Log analysis typically includes:

Ingestion: Installing a log collector to gather data from a variety of sources, including the OS, applications, servers, hosts and each endpoint, across the network infrastructure.

Centralization: Aggregating all log data in a single location as well as a standardized format regardless of the log source. This helps simplify the analysis process and increase the speed at which data can be applied throughout the business.

Search and analysis: Leveraging a combination of AI/ML-enabled log analytics and human resources to review and analyze known errors, suspicious activity or other anomalies within the system. Given the vast amount of data available within the log, it is important to automate as much of the log analysis process as possible. It is also recommended to create a graphical representation of data, through knowledge graphing or other techniques, to help the IT team visualize each log entry, its timing and interrelations.

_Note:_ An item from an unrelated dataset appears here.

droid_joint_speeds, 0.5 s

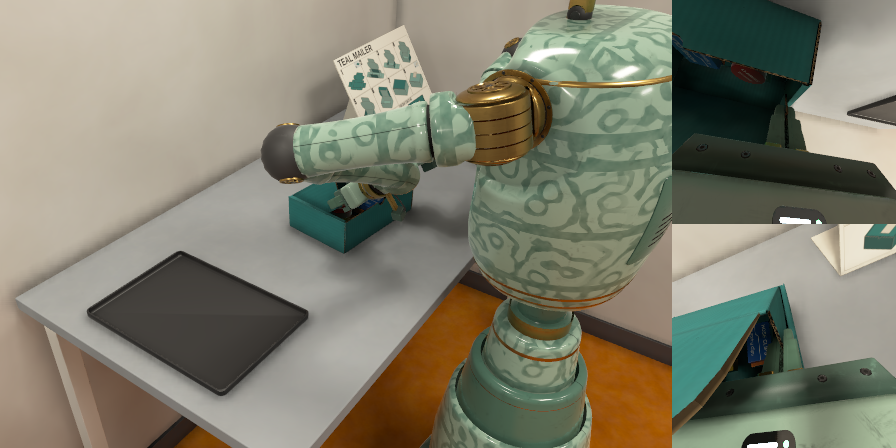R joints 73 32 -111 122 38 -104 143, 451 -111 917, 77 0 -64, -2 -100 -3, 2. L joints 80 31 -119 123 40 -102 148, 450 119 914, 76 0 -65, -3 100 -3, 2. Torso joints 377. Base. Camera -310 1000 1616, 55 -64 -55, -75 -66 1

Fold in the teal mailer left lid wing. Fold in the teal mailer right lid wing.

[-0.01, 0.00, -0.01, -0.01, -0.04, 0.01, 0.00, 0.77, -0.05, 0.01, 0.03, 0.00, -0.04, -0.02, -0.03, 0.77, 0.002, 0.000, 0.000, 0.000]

Monitoring and alerts: The log management system should leverage advanced log analytics to continuously monitor the log for any log event that requires attention or human intervention. The system can be programmed to automatically issue alerts when certain events take place or certain conditions are or are not met.

Reporting: Finally, the LMS should provide a streamlined report of all events as well as an intuitive interface that the log analyzer can leverage to get additional information from the log.

The Limitations of Indexing

Many log management software solutions rely on indexing to organize the log. While this was considered an effective solution in the past, indexing can be a very computationally-expensive activity, causing latency between data entering a system and then being included in search results and visualizations. As the speed at which data is produced and consumed increases, this is a limitation that could have devastating consequences for organizations that need real-time insight into system performance and events.

Further, with index-based solutions, search patterns are also defined based on what was indexed. This is another critical limitation, particularly when an investigation is needed and the available data can’t be searched because it wasn’t properly indexed.

Leading solutions offering free-text search, which allows the IT team to search any field in any log. This capability helps to improve the speed at which the team can work without compromising performance. Learn more.

Log Analysis Methods

Given the massive amount of data being created in today’s digital world, it has become impossible for IT professionals to manually manage and analyze logs across a sprawling tech environment. As such, they require an advanced log management system and techniques that automate key aspects of the data collection, formatting and analysis processes.

These techniques include:

  • Normalization. Normalization is a data management technique that ensures all data and attributes, such as IP addresses and timestamps, within the transaction log are formatted in a consistent way.
  • Pattern recognition. Pattern recognition refers to filtering events based on a pattern book in order to separate routine events from anomalies.
  • Classification and tagging. Classification and tagging is the process of tagging events with key words and classifying them by group so that similar or related events can be reviewed together.
  • Correlation analysis. Correlation analysis is a technique that gathers log data from several different sources and reviews the information as a whole using log analytics.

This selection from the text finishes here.